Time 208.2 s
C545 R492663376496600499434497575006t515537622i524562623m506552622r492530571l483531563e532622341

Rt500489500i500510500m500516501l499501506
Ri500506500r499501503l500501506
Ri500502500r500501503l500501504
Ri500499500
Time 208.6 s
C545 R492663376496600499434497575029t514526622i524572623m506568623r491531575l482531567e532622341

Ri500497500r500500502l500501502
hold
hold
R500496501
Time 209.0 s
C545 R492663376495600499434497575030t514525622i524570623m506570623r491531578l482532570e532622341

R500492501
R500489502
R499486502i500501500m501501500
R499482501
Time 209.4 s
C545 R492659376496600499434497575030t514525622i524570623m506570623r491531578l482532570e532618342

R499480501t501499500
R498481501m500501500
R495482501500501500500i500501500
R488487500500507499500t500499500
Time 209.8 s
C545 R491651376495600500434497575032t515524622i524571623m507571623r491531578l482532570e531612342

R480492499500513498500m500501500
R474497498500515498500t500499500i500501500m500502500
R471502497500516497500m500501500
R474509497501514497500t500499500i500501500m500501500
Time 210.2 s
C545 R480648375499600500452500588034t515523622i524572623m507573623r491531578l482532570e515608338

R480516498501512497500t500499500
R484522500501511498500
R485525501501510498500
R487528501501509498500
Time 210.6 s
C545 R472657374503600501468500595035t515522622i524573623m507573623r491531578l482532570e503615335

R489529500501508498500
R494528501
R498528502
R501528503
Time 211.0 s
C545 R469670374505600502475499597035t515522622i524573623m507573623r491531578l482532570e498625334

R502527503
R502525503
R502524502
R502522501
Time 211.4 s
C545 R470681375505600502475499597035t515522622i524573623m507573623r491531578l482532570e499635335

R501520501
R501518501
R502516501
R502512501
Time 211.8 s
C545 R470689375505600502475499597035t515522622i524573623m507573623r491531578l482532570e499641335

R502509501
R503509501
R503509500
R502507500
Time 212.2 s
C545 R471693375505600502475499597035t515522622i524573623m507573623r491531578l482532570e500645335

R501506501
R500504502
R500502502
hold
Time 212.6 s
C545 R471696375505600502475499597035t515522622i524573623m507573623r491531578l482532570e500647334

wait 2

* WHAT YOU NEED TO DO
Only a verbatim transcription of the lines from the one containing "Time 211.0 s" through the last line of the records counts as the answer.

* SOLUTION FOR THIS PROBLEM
Time 211.0 s
C545 R469670374505600502475499597035t515522622i524573623m507573623r491531578l482532570e498625334

R502527503
R502525503
R502524502
R502522501
Time 211.4 s
C545 R470681375505600502475499597035t515522622i524573623m507573623r491531578l482532570e499635335

R501520501
R501518501
R502516501
R502512501
Time 211.8 s
C545 R470689375505600502475499597035t515522622i524573623m507573623r491531578l482532570e499641335

R502509501
R503509501
R503509500
R502507500
Time 212.2 s
C545 R471693375505600502475499597035t515522622i524573623m507573623r491531578l482532570e500645335

R501506501
R500504502
R500502502
hold
Time 212.6 s
C545 R471696375505600502475499597035t515522622i524573623m507573623r491531578l482532570e500647334

wait 2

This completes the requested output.